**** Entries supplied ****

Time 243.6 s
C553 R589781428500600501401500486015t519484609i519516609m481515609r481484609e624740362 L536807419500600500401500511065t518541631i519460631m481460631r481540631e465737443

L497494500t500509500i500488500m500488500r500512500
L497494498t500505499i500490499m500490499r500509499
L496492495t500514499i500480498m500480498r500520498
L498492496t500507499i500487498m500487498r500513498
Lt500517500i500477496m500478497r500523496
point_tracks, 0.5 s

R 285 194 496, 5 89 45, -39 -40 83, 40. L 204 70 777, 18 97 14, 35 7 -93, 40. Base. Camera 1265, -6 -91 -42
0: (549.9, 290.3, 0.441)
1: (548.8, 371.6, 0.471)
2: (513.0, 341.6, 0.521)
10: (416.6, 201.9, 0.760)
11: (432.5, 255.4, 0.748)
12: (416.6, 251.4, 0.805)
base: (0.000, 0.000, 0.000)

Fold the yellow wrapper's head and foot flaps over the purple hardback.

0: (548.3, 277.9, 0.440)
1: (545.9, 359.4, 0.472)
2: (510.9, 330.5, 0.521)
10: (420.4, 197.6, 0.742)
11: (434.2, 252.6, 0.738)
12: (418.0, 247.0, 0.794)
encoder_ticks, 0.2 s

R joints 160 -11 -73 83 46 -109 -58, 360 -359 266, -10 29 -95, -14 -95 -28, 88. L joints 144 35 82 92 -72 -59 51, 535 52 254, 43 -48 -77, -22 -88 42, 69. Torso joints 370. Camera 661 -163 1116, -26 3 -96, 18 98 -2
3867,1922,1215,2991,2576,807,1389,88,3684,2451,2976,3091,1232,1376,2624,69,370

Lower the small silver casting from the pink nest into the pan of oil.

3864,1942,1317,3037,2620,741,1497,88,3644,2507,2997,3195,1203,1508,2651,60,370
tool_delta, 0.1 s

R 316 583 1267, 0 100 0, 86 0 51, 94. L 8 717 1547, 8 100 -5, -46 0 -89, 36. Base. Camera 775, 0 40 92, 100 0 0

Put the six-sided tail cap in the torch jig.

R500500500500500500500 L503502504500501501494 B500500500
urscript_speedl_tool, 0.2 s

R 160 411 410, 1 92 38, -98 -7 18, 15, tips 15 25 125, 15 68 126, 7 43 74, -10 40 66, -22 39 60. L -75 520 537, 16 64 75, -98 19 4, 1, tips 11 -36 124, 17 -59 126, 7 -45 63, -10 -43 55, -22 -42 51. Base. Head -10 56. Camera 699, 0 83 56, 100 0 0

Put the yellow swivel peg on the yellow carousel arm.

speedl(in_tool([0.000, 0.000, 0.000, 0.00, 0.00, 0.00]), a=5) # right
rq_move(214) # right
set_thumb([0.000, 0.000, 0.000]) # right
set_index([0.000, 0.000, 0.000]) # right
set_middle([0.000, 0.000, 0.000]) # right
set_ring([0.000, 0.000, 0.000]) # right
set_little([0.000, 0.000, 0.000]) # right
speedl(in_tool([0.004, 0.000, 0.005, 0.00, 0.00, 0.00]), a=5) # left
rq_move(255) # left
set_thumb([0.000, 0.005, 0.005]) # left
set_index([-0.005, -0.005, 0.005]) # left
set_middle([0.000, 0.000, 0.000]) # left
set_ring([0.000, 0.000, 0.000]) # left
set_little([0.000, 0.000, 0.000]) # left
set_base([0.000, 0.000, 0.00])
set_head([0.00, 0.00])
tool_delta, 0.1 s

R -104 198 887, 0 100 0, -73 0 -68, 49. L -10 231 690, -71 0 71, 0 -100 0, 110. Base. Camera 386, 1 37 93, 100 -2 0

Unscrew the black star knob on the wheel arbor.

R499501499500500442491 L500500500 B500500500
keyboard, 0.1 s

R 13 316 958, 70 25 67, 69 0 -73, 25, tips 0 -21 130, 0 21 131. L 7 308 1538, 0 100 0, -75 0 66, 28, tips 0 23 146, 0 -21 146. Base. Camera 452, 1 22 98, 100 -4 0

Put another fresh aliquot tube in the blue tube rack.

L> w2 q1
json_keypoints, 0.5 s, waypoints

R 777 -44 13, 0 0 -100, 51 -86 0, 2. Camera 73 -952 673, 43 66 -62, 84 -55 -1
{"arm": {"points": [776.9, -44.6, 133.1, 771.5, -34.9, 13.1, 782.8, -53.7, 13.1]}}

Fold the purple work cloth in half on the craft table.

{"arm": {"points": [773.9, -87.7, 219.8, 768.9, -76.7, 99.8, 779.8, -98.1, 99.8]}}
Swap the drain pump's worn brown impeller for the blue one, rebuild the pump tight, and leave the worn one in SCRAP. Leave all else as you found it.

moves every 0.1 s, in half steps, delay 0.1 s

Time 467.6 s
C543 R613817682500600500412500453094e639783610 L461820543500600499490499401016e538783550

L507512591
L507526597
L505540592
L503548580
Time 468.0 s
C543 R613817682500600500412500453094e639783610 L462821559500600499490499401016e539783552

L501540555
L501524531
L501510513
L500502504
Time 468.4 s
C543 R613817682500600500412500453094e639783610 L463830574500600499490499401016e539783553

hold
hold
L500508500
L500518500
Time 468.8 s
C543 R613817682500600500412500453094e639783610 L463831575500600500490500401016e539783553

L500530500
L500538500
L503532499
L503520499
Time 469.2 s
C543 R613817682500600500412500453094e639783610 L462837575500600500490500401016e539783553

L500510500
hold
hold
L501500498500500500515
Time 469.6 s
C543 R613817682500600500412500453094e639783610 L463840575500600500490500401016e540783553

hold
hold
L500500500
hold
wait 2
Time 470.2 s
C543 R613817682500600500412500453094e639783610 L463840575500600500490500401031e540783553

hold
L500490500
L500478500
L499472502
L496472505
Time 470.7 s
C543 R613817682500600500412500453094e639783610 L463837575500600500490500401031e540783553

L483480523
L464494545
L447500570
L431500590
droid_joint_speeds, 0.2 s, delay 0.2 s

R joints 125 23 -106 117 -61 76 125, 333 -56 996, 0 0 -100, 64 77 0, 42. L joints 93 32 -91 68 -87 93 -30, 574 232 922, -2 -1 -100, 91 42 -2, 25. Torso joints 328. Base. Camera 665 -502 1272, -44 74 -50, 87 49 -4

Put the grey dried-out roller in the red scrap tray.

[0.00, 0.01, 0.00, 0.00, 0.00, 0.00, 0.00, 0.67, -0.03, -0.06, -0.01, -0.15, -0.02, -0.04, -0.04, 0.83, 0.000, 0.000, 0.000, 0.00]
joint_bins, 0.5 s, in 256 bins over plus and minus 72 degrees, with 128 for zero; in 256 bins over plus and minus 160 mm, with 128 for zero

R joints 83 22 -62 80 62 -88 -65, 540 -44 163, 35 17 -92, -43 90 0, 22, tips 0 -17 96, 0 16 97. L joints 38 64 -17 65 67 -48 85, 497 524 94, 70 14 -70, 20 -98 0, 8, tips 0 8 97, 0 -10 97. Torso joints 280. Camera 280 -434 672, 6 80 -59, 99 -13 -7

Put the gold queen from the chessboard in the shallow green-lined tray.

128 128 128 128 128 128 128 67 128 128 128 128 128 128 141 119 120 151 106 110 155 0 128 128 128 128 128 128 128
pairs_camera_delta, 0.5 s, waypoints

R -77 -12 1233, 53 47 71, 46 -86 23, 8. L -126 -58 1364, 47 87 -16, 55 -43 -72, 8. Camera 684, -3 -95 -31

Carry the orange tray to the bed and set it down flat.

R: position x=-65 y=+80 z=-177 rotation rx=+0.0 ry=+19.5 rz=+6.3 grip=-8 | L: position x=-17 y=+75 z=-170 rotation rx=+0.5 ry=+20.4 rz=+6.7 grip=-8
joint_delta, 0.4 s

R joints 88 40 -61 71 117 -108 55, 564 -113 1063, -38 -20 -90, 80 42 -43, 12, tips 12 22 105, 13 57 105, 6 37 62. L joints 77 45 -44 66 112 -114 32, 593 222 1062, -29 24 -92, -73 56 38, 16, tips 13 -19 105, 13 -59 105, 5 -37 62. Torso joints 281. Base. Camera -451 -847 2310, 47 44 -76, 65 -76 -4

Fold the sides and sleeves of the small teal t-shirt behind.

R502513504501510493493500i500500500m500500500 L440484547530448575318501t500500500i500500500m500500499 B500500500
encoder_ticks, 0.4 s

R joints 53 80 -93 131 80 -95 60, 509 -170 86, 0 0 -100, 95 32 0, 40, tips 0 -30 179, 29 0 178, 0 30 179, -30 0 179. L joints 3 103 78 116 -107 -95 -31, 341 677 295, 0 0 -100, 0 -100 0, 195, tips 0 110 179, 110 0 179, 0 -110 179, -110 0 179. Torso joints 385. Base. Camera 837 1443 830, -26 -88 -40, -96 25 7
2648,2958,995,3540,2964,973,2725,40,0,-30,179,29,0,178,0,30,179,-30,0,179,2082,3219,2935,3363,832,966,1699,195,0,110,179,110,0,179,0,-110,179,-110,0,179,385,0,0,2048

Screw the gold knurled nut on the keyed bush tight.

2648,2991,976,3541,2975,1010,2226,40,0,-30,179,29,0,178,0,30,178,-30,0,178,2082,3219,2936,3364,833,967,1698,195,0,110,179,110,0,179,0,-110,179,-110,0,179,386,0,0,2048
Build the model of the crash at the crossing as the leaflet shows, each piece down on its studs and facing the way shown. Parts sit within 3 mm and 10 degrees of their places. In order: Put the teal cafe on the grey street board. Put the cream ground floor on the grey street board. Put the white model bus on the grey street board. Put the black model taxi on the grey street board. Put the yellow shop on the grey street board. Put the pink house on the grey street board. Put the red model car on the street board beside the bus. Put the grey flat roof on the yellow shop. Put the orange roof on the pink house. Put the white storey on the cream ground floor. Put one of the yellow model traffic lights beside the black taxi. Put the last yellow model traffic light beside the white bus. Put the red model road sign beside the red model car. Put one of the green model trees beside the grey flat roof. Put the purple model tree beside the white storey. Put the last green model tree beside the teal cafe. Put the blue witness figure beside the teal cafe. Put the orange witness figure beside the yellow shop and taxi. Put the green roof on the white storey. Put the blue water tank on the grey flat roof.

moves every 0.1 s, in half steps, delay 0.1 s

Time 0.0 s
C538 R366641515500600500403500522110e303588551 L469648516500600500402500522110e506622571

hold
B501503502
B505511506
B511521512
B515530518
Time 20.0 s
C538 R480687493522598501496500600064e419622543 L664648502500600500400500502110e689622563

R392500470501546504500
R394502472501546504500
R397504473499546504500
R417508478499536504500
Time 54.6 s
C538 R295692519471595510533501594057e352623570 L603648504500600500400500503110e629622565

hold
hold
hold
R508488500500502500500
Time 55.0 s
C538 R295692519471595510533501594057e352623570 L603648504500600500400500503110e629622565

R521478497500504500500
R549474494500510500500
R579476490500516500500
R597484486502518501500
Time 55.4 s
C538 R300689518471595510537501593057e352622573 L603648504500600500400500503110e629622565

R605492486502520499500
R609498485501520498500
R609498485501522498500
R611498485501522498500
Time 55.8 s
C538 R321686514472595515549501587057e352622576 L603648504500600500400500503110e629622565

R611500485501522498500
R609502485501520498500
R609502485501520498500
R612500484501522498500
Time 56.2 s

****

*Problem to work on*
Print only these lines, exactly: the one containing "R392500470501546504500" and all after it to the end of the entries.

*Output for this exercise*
R392500470501546504500
R394502472501546504500
R397504473499546504500
R417508478499536504500
Time 54.6 s
C538 R295692519471595510533501594057e352623570 L603648504500600500400500503110e629622565

hold
hold
hold
R508488500500502500500
Time 55.0 s
C538 R295692519471595510533501594057e352623570 L603648504500600500400500503110e629622565

R521478497500504500500
R549474494500510500500
R579476490500516500500
R597484486502518501500
Time 55.4 s
C538 R300689518471595510537501593057e352622573 L603648504500600500400500503110e629622565

R605492486502520499500
R609498485501520498500
R609498485501522498500
R611498485501522498500
Time 55.8 s
C538 R321686514472595515549501587057e352622576 L603648504500600500400500503110e629622565

R611500485501522498500
R609502485501520498500
R609502485501520498500
R612500484501522498500
Time 56.2 s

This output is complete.